I can't blame Eddie Jordan. I made the same decision with the girl whose horrendous kissing ability led to the epiphany: that if Eddie Jordan couldn't give Gilbert advice on how to be a better player in 2006, then Eddie Jordan is never going to make Gilbert a better player, and now, that the Wizards have signed their head coach and star player to contract extensions we know what kind of Homecoming Dance the Wizards are looking forward to.

The Wizards have definitely opted to attend the dance. With Eddie Jordan as their coach and a core of Arenas, Butler, and Jamison, the team will definitely be in the playoffs, but that's about it.

The Wizards, afterall, decided to take someone who they knew would be a lot of fun to the dance.
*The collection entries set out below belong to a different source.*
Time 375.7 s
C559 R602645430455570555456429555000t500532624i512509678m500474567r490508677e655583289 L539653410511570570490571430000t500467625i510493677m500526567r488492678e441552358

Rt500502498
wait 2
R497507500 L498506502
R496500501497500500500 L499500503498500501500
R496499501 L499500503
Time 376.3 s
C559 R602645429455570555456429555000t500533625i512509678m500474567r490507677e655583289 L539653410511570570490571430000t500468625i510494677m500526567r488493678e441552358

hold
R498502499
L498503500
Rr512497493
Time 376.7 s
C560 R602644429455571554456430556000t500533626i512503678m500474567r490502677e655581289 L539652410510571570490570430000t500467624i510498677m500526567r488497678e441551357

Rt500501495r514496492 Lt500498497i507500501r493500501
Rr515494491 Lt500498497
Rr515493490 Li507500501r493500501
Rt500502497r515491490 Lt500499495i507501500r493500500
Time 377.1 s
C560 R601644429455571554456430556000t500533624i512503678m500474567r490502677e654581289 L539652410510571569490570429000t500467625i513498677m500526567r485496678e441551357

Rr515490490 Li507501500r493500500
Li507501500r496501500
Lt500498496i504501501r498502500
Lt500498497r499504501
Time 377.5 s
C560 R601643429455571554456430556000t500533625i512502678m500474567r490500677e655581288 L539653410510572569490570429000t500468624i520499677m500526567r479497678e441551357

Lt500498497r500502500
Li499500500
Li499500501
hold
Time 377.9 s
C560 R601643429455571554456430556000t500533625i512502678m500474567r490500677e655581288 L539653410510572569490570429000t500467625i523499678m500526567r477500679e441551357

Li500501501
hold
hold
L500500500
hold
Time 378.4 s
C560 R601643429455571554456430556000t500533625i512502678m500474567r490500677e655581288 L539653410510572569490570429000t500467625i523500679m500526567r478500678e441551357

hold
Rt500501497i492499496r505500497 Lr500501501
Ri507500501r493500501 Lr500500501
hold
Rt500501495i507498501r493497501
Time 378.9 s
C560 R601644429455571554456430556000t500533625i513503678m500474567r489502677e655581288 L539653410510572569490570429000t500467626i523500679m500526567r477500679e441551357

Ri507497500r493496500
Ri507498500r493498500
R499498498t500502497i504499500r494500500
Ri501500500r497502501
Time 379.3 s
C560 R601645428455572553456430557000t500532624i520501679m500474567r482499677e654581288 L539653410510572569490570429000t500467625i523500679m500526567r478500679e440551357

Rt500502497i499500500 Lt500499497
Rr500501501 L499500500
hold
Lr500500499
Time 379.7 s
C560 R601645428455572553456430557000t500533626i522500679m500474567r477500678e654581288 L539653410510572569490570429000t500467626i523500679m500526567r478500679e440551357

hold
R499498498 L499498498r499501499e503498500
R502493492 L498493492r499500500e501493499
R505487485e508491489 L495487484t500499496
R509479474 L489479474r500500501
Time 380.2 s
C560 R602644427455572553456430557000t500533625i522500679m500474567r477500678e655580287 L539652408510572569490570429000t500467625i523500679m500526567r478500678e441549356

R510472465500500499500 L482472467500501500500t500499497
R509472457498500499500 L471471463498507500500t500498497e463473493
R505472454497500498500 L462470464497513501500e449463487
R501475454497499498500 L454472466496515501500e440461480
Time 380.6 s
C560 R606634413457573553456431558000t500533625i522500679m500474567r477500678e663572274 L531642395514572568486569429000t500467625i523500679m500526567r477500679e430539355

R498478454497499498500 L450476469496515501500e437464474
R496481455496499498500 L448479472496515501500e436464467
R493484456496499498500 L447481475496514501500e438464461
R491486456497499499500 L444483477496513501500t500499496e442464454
They'll arrive at their date's house with no pressure about how to pin the corsage on because they won't really be concerned about being romantic. They'll laugh a lot at dinner, and they can take their date anywhere in town because it really isn't a "date." They'll dance a lot that night, but it won't really matter if it's with the girl they brought or with anyone else who happens to be out on the floor. There's really no pressure. The slow dances will feel perfectly comfortable, no question of where to put one's hands. They'll be fine, and they'll take great pictures, and probably wind up going dutch at either IHOP or Denny's with a group of friends afterwards; and at school on Monday, all will return to normal.This experience is the future of the Washington Wizards.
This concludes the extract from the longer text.